As you’ll see, Liferay DXP’s WCM is a full-featured solution for managing your web site. You’ll start with an overview of what it has to offer and then you’ll dive down into its features. Note that web content is just one kind of asset on Liferay. Other types of content (blog posts, wiki articles, message board posts, etc.) are also considered assets. Liferay DXP provides a general framework for handling assets that includes tags, categories, comments, ratings, and more. Please see the Publishing Content Dynamically section for more information on Liferay’s asset framework.
Content is the reason web sites exist. Liferay DXP has made it easier than ever to get content published to your site. Because Liferay DXP is so flexible, you can use basic authoring tools right away or take advantage of the more advanced features. It’s adaptable to your needs.
You’ll begin by creating some simple content using Liferay’s WYSIWYG editor. Then you’ll publish it to the home page of the Lunar Resort’s web site. This is a fast and straightforward process that demonstrates how easy it is to create and publish content on your Liferay instance. You’ll learn about the Web Content section in Site Administration so you can create and publish your first pieces of content.
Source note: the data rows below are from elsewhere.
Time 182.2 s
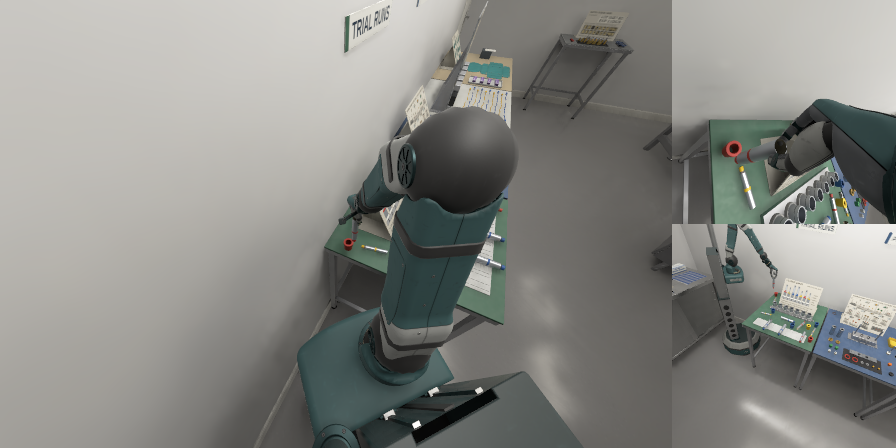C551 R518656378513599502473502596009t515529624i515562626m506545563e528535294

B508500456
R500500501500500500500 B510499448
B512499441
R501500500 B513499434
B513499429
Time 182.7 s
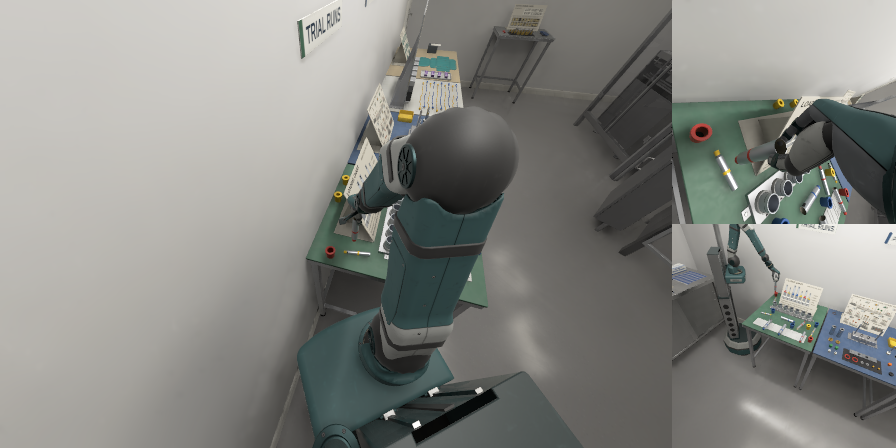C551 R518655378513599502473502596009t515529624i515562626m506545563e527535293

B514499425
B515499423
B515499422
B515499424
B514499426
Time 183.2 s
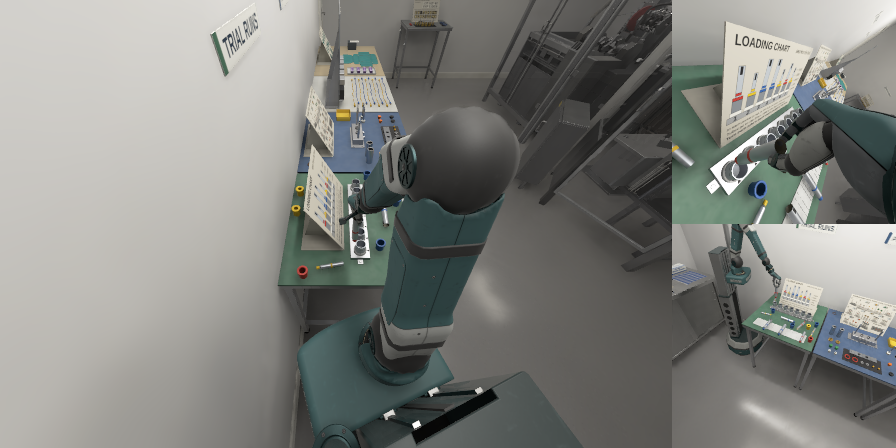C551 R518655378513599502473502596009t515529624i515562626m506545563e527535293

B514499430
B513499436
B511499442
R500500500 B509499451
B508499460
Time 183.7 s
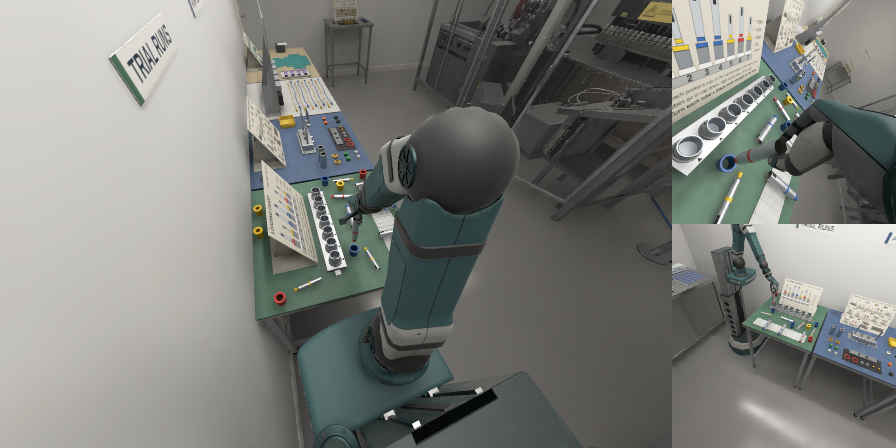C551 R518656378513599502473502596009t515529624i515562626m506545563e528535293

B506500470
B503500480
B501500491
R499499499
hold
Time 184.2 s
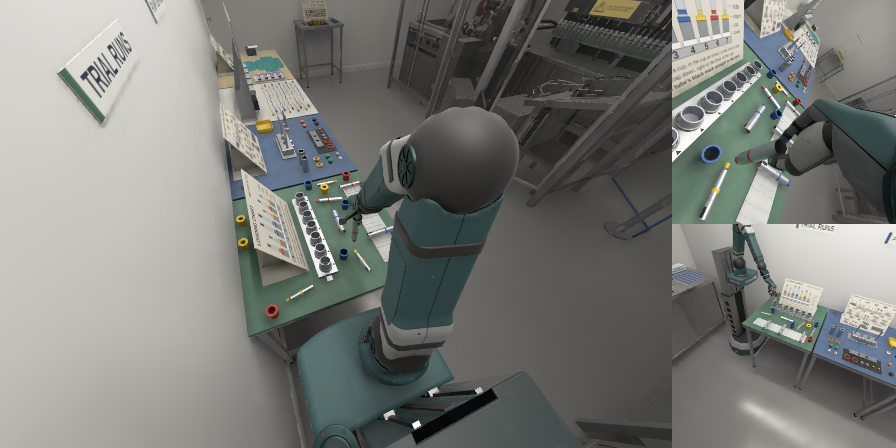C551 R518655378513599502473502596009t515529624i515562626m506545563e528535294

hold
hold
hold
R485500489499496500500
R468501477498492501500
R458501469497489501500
When you manage web content from the Site Administration menu, you can select the location where the content resides. When selecting the Site Administration dropdown from the Menu, you are presented with two scopes: site scope and page scope. The site scope can be managed by clicking the Site Selector button () located on the Site Administration dropdown menu, which is characterized by the name of the site. From there you can select the site for which you want your content scoped. For instance, you can add content that’s available to a specific site or globally across your Liferay instance. By default, the page scope must be configured before you can access it. For instance, if you add a Web Content Display app to a site page called Lunar Rover, you can navigate to the app’s Options icon () and select Configuration → Scope. From the scope dropdown, you can select the current page you’re on, which will be characterized as New in parenthesis. Click Save and return to the Site Administration → Content menu. You’ll now observe the Default Scope option. Select the Default Scope icon () and choose the page you configured. Now the content created in this app is scoped to the Lunar Rover page only. For more information on scoping content in an application, visit the Application Scope section.
Once you have the Lunar Resort site selected, click on the Web Content link under Content. You’ll see a folder structure containing all of the web content articles that exist in the currently selected scope (the Lunar Resort site). You can click the Add icon () → Folder to create a new folder. For sites with lots of content and web content articles, it can be very useful to use folders to group certain kinds of web content articles together. Click Add → Basic Web Content to create a new web content article.
Existing web content structures also appear in the Add menu. This provides users with shortcuts for creating specific kinds of web content articles. For example, if a web content structure called FAQ has been created for Frequently Asked Questions articles in your currently selected scope, you can create a new FAQ article by clicking Add → FAQ.
You can provide a structure and template to your web content articles. You’ll learn more about the power of web content structures and templates later. For now, you’ll cover the basics of creating a piece of web content by first exploring the editor.
Once you’ve clicked Add → Basic Web Content, you’ll find a highly customizable form that, by default, has three fields: title, summary, and a powerful WYSIWYG editor. You’re also provided a boolean Searchable switch. You could customize this form to contain whatever fields your content needs but you’ll keep things simple for now. If web content structures have already been created in your currently selected scope, you can select one for your new web content article by clicking the Structure and Template dropdown. You’ll discuss web content structures and templates in detail in the next chapter.
Getting a new web site up and running is an exciting step for anyone, whether it is a large corporation or a small non-profit charity. To celebrate this momentous achievement at the Lunar Resort, you’ll give our announcement some of the pomp and circumstance it deserves!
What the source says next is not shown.